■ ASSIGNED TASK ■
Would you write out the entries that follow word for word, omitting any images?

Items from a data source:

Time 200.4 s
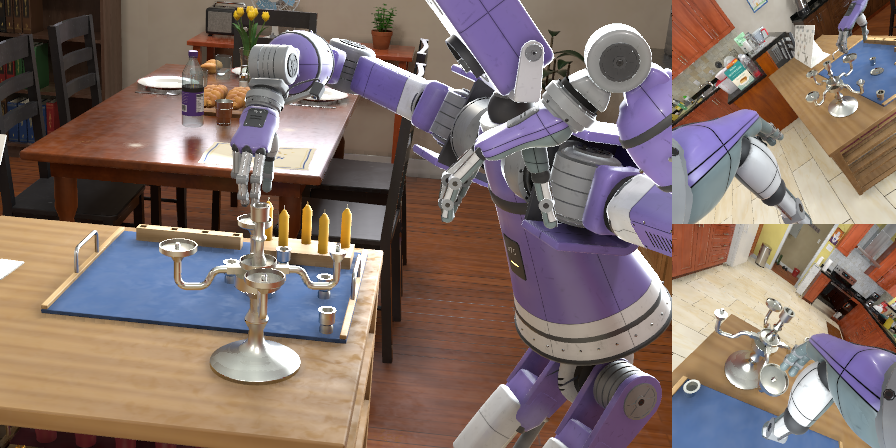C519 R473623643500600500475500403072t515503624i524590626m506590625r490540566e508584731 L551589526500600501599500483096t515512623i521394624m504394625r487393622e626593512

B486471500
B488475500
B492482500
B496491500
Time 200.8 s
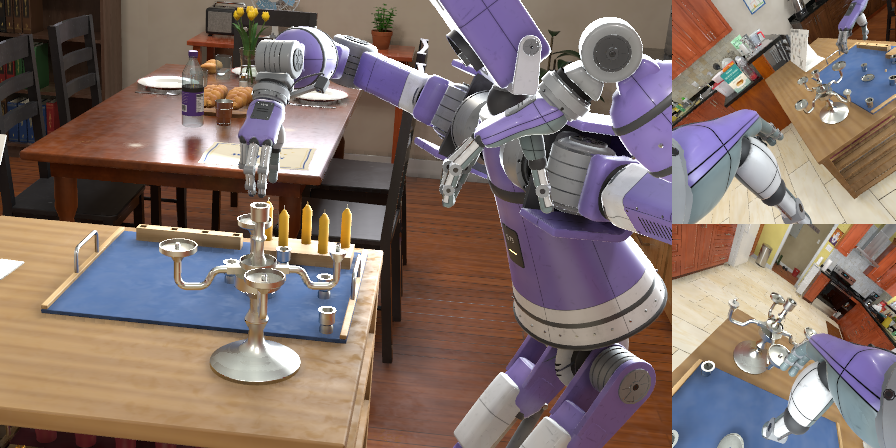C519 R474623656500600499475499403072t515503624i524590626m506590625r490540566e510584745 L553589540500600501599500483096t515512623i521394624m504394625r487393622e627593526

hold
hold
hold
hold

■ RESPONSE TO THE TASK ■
Time 200.4 s
C519 R473623643500600500475500403072t515503624i524590626m506590625r490540566e508584731 L551589526500600501599500483096t515512623i521394624m504394625r487393622e626593512

B486471500
B488475500
B492482500
B496491500
Time 200.8 s
C519 R474623656500600499475499403072t515503624i524590626m506590625r490540566e510584745 L553589540500600501599500483096t515512623i521394624m504394625r487393622e627593526

hold
hold
hold
hold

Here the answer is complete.